Рукописи горят или садись и пиши | страница 20



Что касается именно реалистичных рассказов, лично для меня их писать сложнее в том плане, что нужно пропускать через себя слишком многое. Мне сложно писать реалистичные вещи, придумывая какие-то сюжеты, героев и т.д. Поэтому я использую личный опыт, не особо богатый на самом деле, но всё равно есть что вспомнить. Зачастую героями становятся мои друзья, знакомые, приятели. Я описываю то, что случилось со мной, с ними, какие-то истории, которые я слышал. Всё это я перерабатываю и излагаю на бумаге.

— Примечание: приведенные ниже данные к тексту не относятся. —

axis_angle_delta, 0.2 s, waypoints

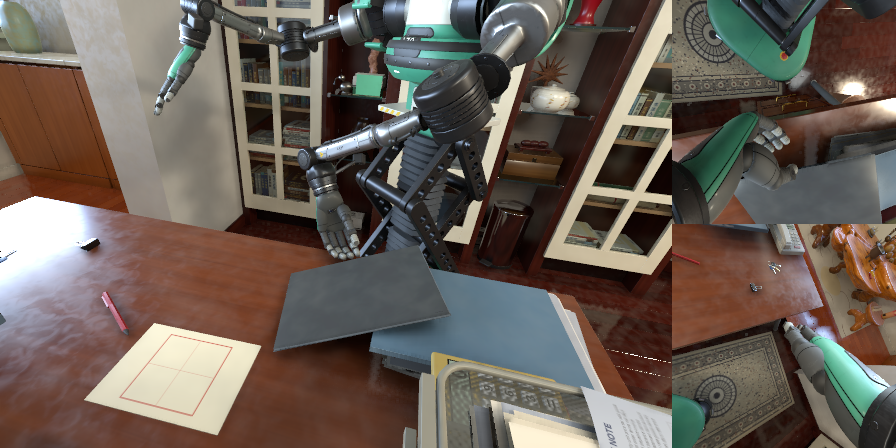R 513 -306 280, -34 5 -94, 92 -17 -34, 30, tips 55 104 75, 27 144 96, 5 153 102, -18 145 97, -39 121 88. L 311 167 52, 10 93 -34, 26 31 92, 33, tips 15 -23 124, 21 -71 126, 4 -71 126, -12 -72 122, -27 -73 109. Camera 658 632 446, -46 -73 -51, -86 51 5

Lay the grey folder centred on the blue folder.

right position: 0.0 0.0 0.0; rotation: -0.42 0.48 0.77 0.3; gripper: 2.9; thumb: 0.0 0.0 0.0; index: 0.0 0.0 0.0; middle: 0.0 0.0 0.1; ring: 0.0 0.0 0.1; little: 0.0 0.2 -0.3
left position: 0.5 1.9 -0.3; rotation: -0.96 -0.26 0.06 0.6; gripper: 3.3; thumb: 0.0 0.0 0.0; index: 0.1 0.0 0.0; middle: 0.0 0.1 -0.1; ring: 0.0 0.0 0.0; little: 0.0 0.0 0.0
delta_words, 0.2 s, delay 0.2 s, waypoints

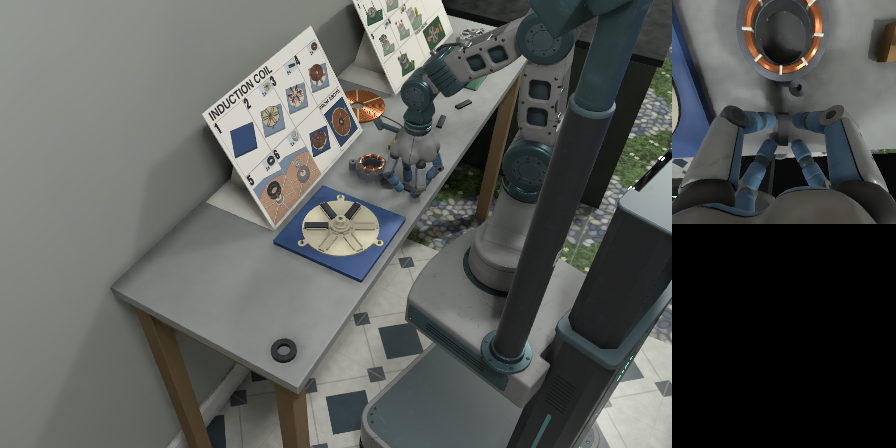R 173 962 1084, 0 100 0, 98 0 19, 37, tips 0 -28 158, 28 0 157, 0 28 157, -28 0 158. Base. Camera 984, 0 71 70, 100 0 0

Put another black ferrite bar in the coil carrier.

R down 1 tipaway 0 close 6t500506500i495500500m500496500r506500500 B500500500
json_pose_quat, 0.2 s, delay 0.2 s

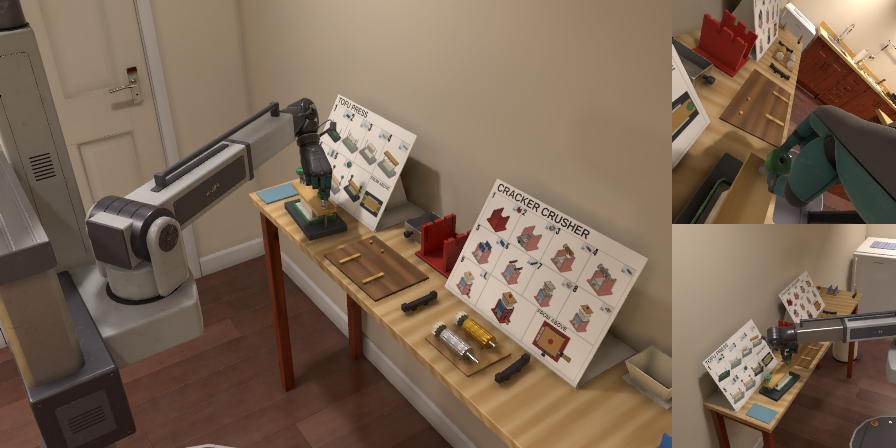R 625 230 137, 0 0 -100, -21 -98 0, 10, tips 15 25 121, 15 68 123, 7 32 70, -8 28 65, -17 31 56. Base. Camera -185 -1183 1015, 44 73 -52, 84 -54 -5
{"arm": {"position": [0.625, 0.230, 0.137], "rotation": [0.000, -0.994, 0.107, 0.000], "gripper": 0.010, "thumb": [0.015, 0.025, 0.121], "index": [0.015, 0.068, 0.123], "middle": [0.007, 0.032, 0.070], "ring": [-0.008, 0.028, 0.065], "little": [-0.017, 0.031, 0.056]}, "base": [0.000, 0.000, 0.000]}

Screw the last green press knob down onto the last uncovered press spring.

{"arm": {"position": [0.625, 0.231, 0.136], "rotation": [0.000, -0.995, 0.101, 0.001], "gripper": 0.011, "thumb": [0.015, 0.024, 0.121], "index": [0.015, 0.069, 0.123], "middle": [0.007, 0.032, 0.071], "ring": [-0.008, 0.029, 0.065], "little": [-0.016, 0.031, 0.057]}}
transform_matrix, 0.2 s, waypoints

В основном эти рассказы пылятся на жёстком диске, так как они очень личные. Хотя не исключаю, что когда-нибудь сделаю из них небольшой сборник, дополнив другими вещами. Никакой жести и хоррора, только лёгкая фантастика и магический реализм.

Наверное, никогда не смогу написать что-то о своей семье. Когда я касаюсь этой темы, слова сразу становятся неправильными, пустыми и банальными. К примеру, всю семью моего деда во время войны убили нацисты. У меня была идея написать военную повесть по его рассказам, но работа заглохла, почти не начавшись. Я не смог.

Если говорить о хорроре, то я уже упоминал, что сейчас стараюсь писать о том, что страшно лично мне. Поэтому часто у меня мелькают темы одиночества, неудавшейся личной жизни, потери близких людей, пагубных зависимостей. Я очень боюсь войны. И, как замечают люди, часто о ней пишу. Пожалуй, именно хоррор – это тот «сосуд», куда я сцеживаю свою боль. Я ищу страшное в повседневности и нахожу его там довольно часто. Как-то в метро я увидел женщину, которая спускалась на эскалаторе и стояла почему-то спиной вперёд, хотя была на лестнице одна. Через какое-то время мне снится женщина, которая в тёмном подъезде спускается по лестнице вперёд спиной. Я проснулся в холодном поту. Почему-то это показалось мне очень страшным.

Бывает ли такое, что тебя пугают твои произведения?


Д. К. Тут такая штука. Писать о том, что тебя пугает, не означает пугаться этого в самих рассказах. На уровне понимания кошмарности темы, ситуации, потери – да, но не на уровне первобытной дрожи, реакции нервных окончаний. Не так, чтобы оцепенеть от страха. Здесь надо оговориться, что меня не пугают «по-настоящему» и чужие произведения. Это работает в кино, но не в литературе. Но мне вполне хватает атмосферы дискомфорта, гнетущего тумана мыслей, тянущего осознания кошмара.

Так что меня не пугают мои рассказы. Здесь другой критерий «испуга». Иногда мне очень неуютно и грустно в собственных произведениях, где личное переплелось с вымыслом. Вообще я очень редко перечитываю чистовые варианты своих текстов, разве что надо стряхнуть с них пыль и куда-то отправить. Исключение – рассказ «Ненастоящий дядя». Я плачу, когда его перечитываю. Я понимаю почему… Но я очень рад, что написал этот рассказ.